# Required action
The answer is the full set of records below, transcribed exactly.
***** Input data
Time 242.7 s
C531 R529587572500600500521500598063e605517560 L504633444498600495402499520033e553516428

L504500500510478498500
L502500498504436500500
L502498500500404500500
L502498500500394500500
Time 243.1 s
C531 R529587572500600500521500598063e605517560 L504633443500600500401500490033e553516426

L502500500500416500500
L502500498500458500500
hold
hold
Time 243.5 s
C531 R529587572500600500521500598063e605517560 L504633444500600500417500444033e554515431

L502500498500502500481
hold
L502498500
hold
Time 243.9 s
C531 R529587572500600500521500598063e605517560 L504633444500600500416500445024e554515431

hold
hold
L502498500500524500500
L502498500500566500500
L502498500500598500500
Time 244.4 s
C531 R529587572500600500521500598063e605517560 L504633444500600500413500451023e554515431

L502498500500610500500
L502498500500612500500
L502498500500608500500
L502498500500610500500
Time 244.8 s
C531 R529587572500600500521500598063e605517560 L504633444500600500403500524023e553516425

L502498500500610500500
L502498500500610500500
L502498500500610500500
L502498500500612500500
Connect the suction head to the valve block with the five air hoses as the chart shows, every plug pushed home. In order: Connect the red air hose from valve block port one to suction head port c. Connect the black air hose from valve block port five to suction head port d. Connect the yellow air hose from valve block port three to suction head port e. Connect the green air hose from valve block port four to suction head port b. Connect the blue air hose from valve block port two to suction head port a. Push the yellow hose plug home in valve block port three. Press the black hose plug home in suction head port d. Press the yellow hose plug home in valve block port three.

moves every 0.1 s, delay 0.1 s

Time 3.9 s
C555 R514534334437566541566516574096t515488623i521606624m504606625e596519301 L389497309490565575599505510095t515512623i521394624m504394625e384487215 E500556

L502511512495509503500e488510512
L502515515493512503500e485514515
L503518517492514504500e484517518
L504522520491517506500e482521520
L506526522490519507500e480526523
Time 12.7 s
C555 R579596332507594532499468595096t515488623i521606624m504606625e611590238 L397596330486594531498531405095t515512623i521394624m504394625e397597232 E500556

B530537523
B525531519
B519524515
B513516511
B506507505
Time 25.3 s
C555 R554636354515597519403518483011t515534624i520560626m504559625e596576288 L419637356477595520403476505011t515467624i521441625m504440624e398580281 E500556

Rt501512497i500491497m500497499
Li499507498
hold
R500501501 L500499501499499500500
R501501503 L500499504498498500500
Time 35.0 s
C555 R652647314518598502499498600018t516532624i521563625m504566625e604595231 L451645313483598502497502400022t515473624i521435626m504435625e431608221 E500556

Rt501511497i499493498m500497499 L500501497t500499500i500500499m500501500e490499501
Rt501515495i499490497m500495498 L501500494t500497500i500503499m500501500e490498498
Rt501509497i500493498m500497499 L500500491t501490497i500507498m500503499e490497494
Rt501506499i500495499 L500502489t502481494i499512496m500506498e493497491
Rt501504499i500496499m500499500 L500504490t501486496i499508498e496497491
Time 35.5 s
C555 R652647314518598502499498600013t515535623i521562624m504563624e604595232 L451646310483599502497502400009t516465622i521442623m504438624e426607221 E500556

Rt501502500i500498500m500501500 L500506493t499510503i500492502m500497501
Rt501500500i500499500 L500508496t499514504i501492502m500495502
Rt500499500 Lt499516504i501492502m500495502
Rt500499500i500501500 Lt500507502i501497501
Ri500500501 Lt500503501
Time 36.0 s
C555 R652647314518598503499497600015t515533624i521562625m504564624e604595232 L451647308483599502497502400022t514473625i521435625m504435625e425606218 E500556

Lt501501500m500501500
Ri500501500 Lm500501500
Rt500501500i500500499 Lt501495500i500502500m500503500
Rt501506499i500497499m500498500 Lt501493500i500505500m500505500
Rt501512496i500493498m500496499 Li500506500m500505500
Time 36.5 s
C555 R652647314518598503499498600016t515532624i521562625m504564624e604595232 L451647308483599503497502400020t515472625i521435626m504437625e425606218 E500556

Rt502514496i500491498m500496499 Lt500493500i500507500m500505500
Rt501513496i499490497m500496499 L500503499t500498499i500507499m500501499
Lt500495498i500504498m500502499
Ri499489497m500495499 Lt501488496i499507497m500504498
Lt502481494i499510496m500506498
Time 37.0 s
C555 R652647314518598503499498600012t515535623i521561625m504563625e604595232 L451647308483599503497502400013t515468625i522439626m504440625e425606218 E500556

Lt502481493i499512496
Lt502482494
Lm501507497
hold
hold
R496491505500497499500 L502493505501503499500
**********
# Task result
Time 242.7 s
C531 R529587572500600500521500598063e605517560 L504633444498600495402499520033e553516428

L504500500510478498500
L502500498504436500500
L502498500500404500500
L502498500500394500500
Time 243.1 s
C531 R529587572500600500521500598063e605517560 L504633443500600500401500490033e553516426

L502500500500416500500
L502500498500458500500
hold
hold
Time 243.5 s
C531 R529587572500600500521500598063e605517560 L504633444500600500417500444033e554515431

L502500498500502500481
hold
L502498500
hold
Time 243.9 s
C531 R529587572500600500521500598063e605517560 L504633444500600500416500445024e554515431

hold
hold
L502498500500524500500
L502498500500566500500
L502498500500598500500
Time 244.4 s
C531 R529587572500600500521500598063e605517560 L504633444500600500413500451023e554515431

L502498500500610500500
L502498500500612500500
L502498500500608500500
L502498500500610500500
Time 244.8 s
C531 R529587572500600500521500598063e605517560 L504633444500600500403500524023e553516425

L502498500500610500500
L502498500500610500500
L502498500500610500500
L502498500500612500500
Connect the suction head to the valve block with the five air hoses as the chart shows, every plug pushed home. In order: Connect the red air hose from valve block port one to suction head port c. Connect the black air hose from valve block port five to suction head port d. Connect the yellow air hose from valve block port three to suction head port e. Connect the green air hose from valve block port four to suction head port b. Connect the blue air hose from valve block port two to suction head port a. Push the yellow hose plug home in valve block port three. Press the black hose plug home in suction head port d. Press the yellow hose plug home in valve block port three.

moves every 0.1 s, delay 0.1 s

Time 3.9 s
C555 R514534334437566541566516574096t515488623i521606624m504606625e596519301 L389497309490565575599505510095t515512623i521394624m504394625e384487215 E500556

L502511512495509503500e488510512
L502515515493512503500e485514515
L503518517492514504500e484517518
L504522520491517506500e482521520
L506526522490519507500e480526523
Time 12.7 s
C555 R579596332507594532499468595096t515488623i521606624m504606625e611590238 L397596330486594531498531405095t515512623i521394624m504394625e397597232 E500556

B530537523
B525531519
B519524515
B513516511
B506507505
Time 25.3 s
C555 R554636354515597519403518483011t515534624i520560626m504559625e596576288 L419637356477595520403476505011t515467624i521441625m504440624e398580281 E500556

Rt501512497i500491497m500497499
Li499507498
hold
R500501501 L500499501499499500500
R501501503 L500499504498498500500
Time 35.0 s
C555 R652647314518598502499498600018t516532624i521563625m504566625e604595231 L451645313483598502497502400022t515473624i521435626m504435625e431608221 E500556

Rt501511497i499493498m500497499 L500501497t500499500i500500499m500501500e490499501
Rt501515495i499490497m500495498 L501500494t500497500i500503499m500501500e490498498
Rt501509497i500493498m500497499 L500500491t501490497i500507498m500503499e490497494
Rt501506499i500495499 L500502489t502481494i499512496m500506498e493497491
Rt501504499i500496499m500499500 L500504490t501486496i499508498e496497491
Time 35.5 s
C555 R652647314518598502499498600013t515535623i521562624m504563624e604595232 L451646310483599502497502400009t516465622i521442623m504438624e426607221 E500556

Rt501502500i500498500m500501500 L500506493t499510503i500492502m500497501
Rt501500500i500499500 L500508496t499514504i501492502m500495502
Rt500499500 Lt499516504i501492502m500495502
Rt500499500i500501500 Lt500507502i501497501
Ri500500501 Lt500503501
Time 36.0 s
C555 R652647314518598503499497600015t515533624i521562625m504564624e604595232 L451647308483599502497502400022t514473625i521435625m504435625e425606218 E500556

Lt501501500m500501500
Ri500501500 Lm500501500
Rt500501500i500500499 Lt501495500i500502500m500503500
Rt501506499i500497499m500498500 Lt501493500i500505500m500505500
Rt501512496i500493498m500496499 Li500506500m500505500
Time 36.5 s
C555 R652647314518598503499498600016t515532624i521562625m504564624e604595232 L451647308483599503497502400020t515472625i521435626m504437625e425606218 E500556

Rt502514496i500491498m500496499 Lt500493500i500507500m500505500
Rt501513496i499490497m500496499 L500503499t500498499i500507499m500501499
Lt500495498i500504498m500502499
Ri499489497m500495499 Lt501488496i499507497m500504498
Lt502481494i499510496m500506498
Time 37.0 s
C555 R652647314518598503499498600012t515535623i521561625m504563625e604595232 L451647308483599503497502400013t515468625i522439626m504440625e425606218 E500556

Lt502481493i499512496
Lt502482494
Lm501507497
hold
hold
R496491505500497499500 L502493505501503499500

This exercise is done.